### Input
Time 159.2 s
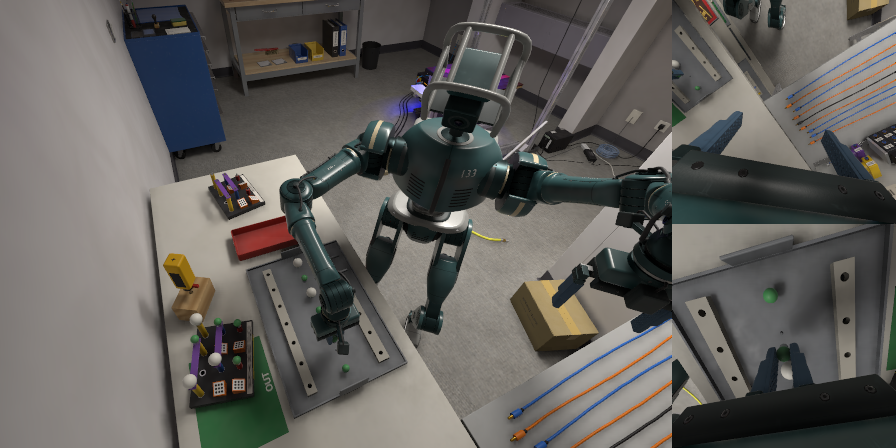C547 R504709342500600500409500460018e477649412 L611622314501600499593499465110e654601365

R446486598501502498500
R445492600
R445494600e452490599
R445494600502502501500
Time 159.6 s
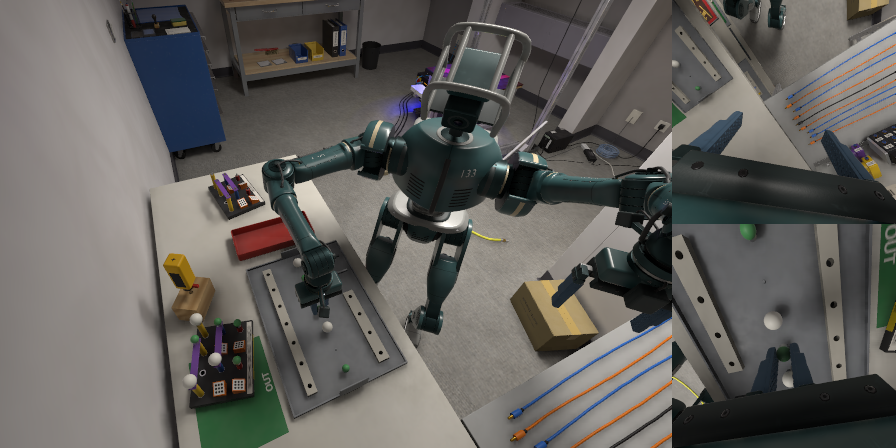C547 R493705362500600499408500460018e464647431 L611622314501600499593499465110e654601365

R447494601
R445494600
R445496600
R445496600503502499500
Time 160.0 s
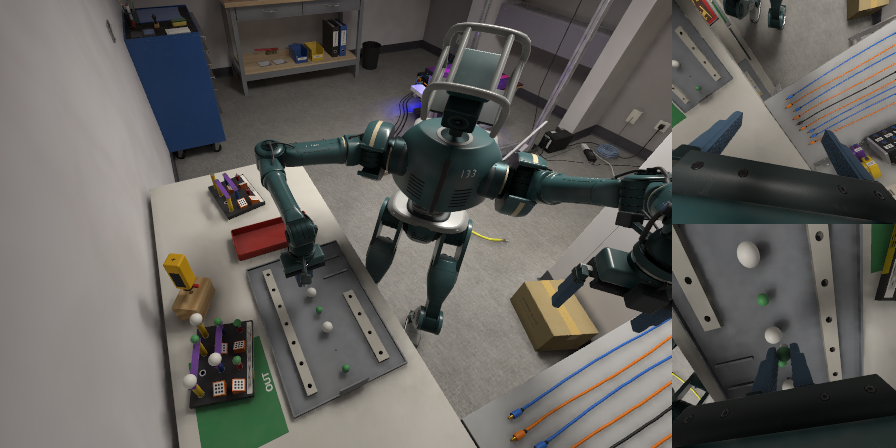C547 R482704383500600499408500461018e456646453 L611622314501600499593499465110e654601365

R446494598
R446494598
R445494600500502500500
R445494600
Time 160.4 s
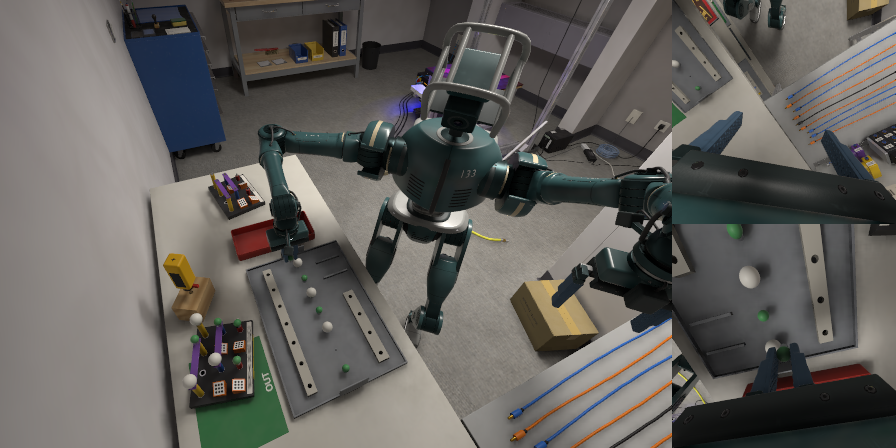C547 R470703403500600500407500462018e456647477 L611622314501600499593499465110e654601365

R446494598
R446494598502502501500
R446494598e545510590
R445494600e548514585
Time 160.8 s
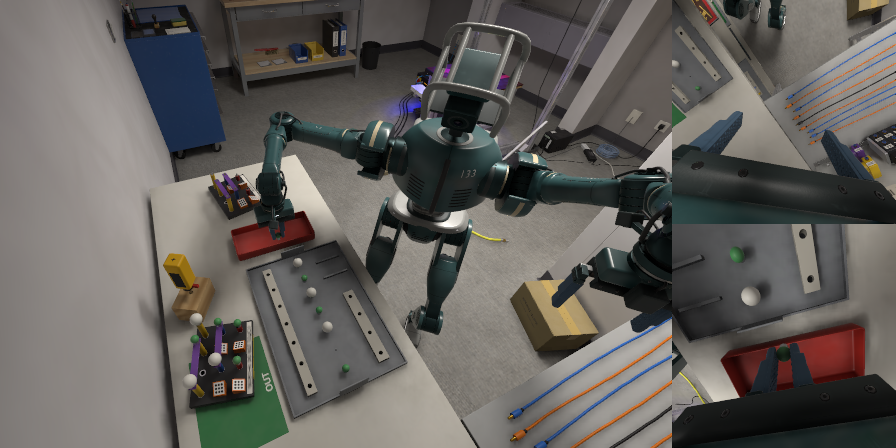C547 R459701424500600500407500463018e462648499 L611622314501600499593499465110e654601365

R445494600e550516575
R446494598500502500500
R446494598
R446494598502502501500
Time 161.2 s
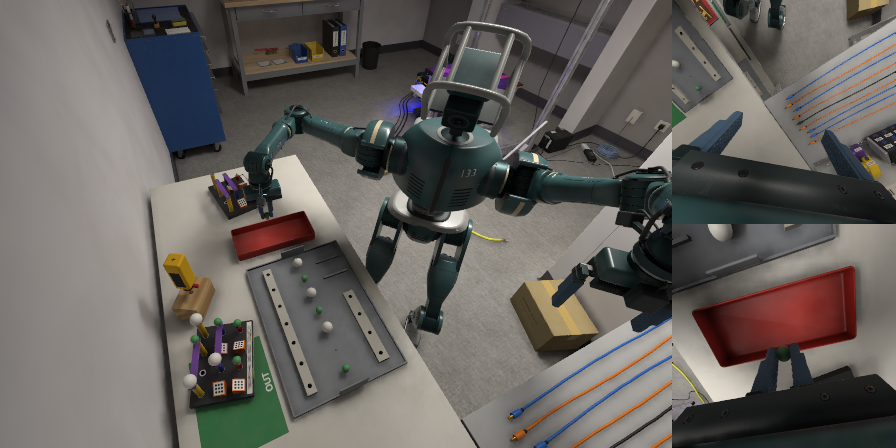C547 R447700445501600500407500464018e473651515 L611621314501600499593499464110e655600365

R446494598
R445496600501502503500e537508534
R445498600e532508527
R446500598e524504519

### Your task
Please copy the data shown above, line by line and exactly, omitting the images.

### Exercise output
Time 159.2 s
C547 R504709342500600500409500460018e477649412 L611622314501600499593499465110e654601365

R446486598501502498500
R445492600
R445494600e452490599
R445494600502502501500
Time 159.6 s
C547 R493705362500600499408500460018e464647431 L611622314501600499593499465110e654601365

R447494601
R445494600
R445496600
R445496600503502499500
Time 160.0 s
C547 R482704383500600499408500461018e456646453 L611622314501600499593499465110e654601365

R446494598
R446494598
R445494600500502500500
R445494600
Time 160.4 s
C547 R470703403500600500407500462018e456647477 L611622314501600499593499465110e654601365

R446494598
R446494598502502501500
R446494598e545510590
R445494600e548514585
Time 160.8 s
C547 R459701424500600500407500463018e462648499 L611622314501600499593499465110e654601365

R445494600e550516575
R446494598500502500500
R446494598
R446494598502502501500
Time 161.2 s
C547 R447700445501600500407500464018e473651515 L611621314501600499593499464110e655600365

R446494598
R445496600501502503500e537508534
R445498600e532508527
R446500598e524504519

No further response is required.